Ritmo de poesia
Desço as escadas do prédio para a rua inclinada e recebe-me um dia ameno e o cheiro a croissant quente. Protejo as orelhas e escondo o cabelo mal cortado debaixo do gorro. No bolso coloco uma mão teimosamente fria e com a outra equilibro o meu licor matinal.
Sabe-me bem o ar fresco na cara e lembro-me que devia ter colocado pomada no lábio que ameaça ficar em ferida. Contorno as ruas íngremes e sinto as nádegas sofridas destas subidas diárias. As nuvens limpas no céu viajam com pressa injustificada e cumprimento o senhor da mercearia que acaba de montar a banca.

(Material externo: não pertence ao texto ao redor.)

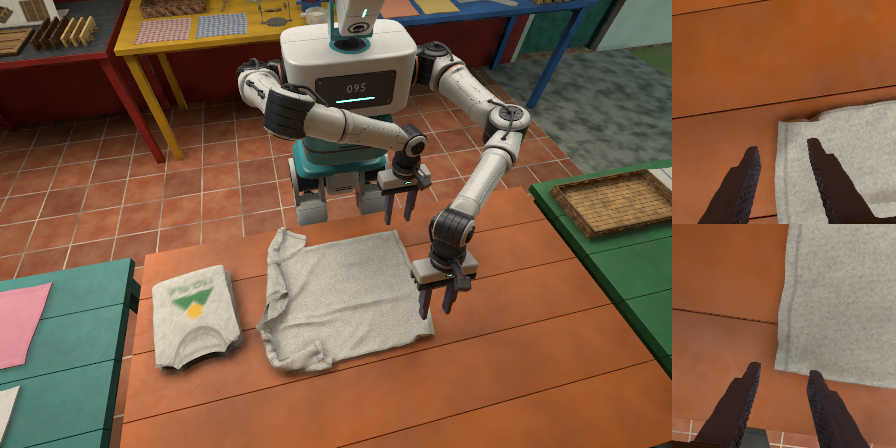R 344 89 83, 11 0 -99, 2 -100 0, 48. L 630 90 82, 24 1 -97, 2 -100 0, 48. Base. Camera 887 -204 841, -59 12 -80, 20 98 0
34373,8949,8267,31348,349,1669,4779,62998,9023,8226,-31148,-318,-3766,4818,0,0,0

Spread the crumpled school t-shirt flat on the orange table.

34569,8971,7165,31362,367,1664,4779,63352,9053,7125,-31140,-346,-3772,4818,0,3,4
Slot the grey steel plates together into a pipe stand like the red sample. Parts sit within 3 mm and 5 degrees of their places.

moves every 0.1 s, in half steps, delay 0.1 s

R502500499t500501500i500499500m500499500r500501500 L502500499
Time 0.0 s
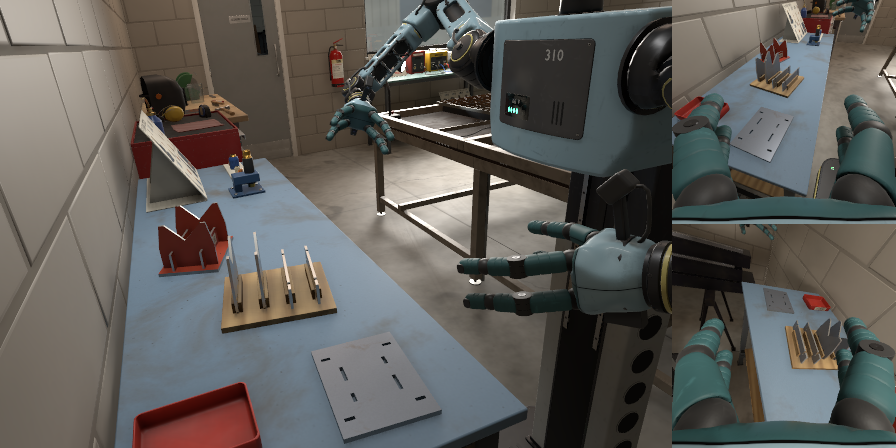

Mas não é tão cedo assim. O mundo já acordou, mas sente-se no ar a temperança de quem não tem pressa. Não é o meu caso, embora o meu ritmo não acompanhe a minha urgência. Hoje serei irresponsável e farei por chegar atrasado. Talvez mais tarde me justifique e atribua a culpa aos transportes públicos.
Encontro o semáforo para piões na Almirante Reis vermelho e, como sempre, arranjo forma de o passar sem alterar o passo. Está tudo tão pacífico hoje. Que silêncio. Que é feito da pressa de ontem? Os próprios motores dos carros parecem não ter acordado completamente.
O meu corpo agora teima em acordar cedo, mas preciso de uma noite completa de descanso. Estou naquela fase em que me demoro a lembrar de nomes próprios que tinha memorizados e que assisto a algumas passagens como mero espectador distanciado.
Com um bom dia abençoa-me uma caligrafia na parede. Lê-se, em stample encarnado, "pura poesia". E é. Eu cá tinha saudades de escrever. Os meus fluxos de consciência esgotam-se quando me expresso de outras formas; são ciumentos e fogem a sete pés como se vítimas de traição.
Mas hoje voltaram. E percebo que o dia terá o ritmo da poesia.